Von: Lukas Unterkofler
Bozen – Der August neigt sich dem Ende zu. Für den Verband der Seilbahnunternehmer Südtirols Zeit, eine erste Bilanz zu ziehen: “Die letzten Monate haben einmal mehr gezeigt, dass die Sommersaison für unsere Mitglieder immer bedeutender wird. Das heiße Wetter mit neuen Rekordtemperaturen hat dafür gesorgt, dass Gäste wie Einheimische unser attraktives Angebot fleißig genutzt haben”, zeigt sich der Präsident des Verbandes der Seilbahnunternehmer, Helmut Sartori, zufrieden.
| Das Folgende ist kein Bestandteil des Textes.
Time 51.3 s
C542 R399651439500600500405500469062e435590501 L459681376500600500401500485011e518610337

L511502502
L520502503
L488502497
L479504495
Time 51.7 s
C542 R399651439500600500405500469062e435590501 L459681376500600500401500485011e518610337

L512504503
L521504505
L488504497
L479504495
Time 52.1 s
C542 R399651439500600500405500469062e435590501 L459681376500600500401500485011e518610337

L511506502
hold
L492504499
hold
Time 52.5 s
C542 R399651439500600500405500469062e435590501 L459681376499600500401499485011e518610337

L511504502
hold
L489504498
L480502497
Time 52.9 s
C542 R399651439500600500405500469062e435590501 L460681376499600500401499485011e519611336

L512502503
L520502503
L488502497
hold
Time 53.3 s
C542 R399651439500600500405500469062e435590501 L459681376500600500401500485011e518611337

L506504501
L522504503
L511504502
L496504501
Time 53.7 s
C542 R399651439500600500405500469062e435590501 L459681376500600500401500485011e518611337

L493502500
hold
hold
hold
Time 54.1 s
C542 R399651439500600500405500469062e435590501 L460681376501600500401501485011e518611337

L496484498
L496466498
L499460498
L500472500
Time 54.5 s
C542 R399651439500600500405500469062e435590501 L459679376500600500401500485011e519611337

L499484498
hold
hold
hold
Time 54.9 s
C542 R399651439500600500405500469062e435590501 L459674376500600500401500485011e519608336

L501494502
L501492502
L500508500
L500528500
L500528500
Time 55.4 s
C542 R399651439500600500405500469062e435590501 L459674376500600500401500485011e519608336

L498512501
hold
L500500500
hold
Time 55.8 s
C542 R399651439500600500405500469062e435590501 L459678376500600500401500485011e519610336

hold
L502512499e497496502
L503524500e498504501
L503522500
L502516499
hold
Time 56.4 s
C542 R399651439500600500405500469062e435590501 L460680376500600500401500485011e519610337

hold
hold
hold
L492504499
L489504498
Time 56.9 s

Ausschlaggebend für eine erfolgreiche Sommersaison sei in erster Linie ein attraktives Rundumangebot am Berg: “Das können Themenwege, Spielplätze oder ähnliches sein. Auch die Auffahrt alleine kann eine Attraktion darstellen. Wichtig ist immer, den Besucherstrom gut zu lenken und für den behutsamen und verantwortungsvollen Umgang mit Natur und Umwelt zu sensibilisieren, aber auch für die Begebenheiten im Hochgebirge und das richtige Verhalten”, betont Sartori.
Im vergangenen Jahr lag der Anteil am Gesamtumsatz in den Sommermonaten bei zehn Prozent – hier besteht noch Luft nach oben. Abgesehen vom Durchschnittswert gibt es vor allem im Burggrafenamt viele Sommerbahnen ohne Skibetrieb und einige wenige Ski- und Sommergebiete, die sich in unmittelbarer Stadtnähe befinden und mittlerweile einen ausgewogenen Umsatz im Sommer und Winter aufweisen. “Im Winter ist die Gesamtanzahl an Besuchern höher, im Sommer finden in der Regel nur Einzelfahrten statt und zudem sind wesentlich weniger Lifte geöffnet. Unser Ziel ist es, im Sommer die Wertschöpfung zu erhöhen, indem kulturelle Veranstaltungen in einzigartigen Naturkulissen angeboten werden. Eine Diversifizierung des Angebots ist der Schlüssel zum Ganzjahresbetrieb”, so Sartori.
Zufrieden ist der Verband der Seilbahnunternehmer über die Nutzung der Aktion “Seilbahnsommer”, im Rahmen derer viele Einheimische die Aufstiegsanlagen in Anspruch nehmen. “Endgültige Bilanz wird erst am Ende der Saison gezogen, doch sehen wir bereits jetzt, dass attraktive Rundumangebote für Zufriedenheit bei den Nutzern sorgen”, so Sartori abschließend.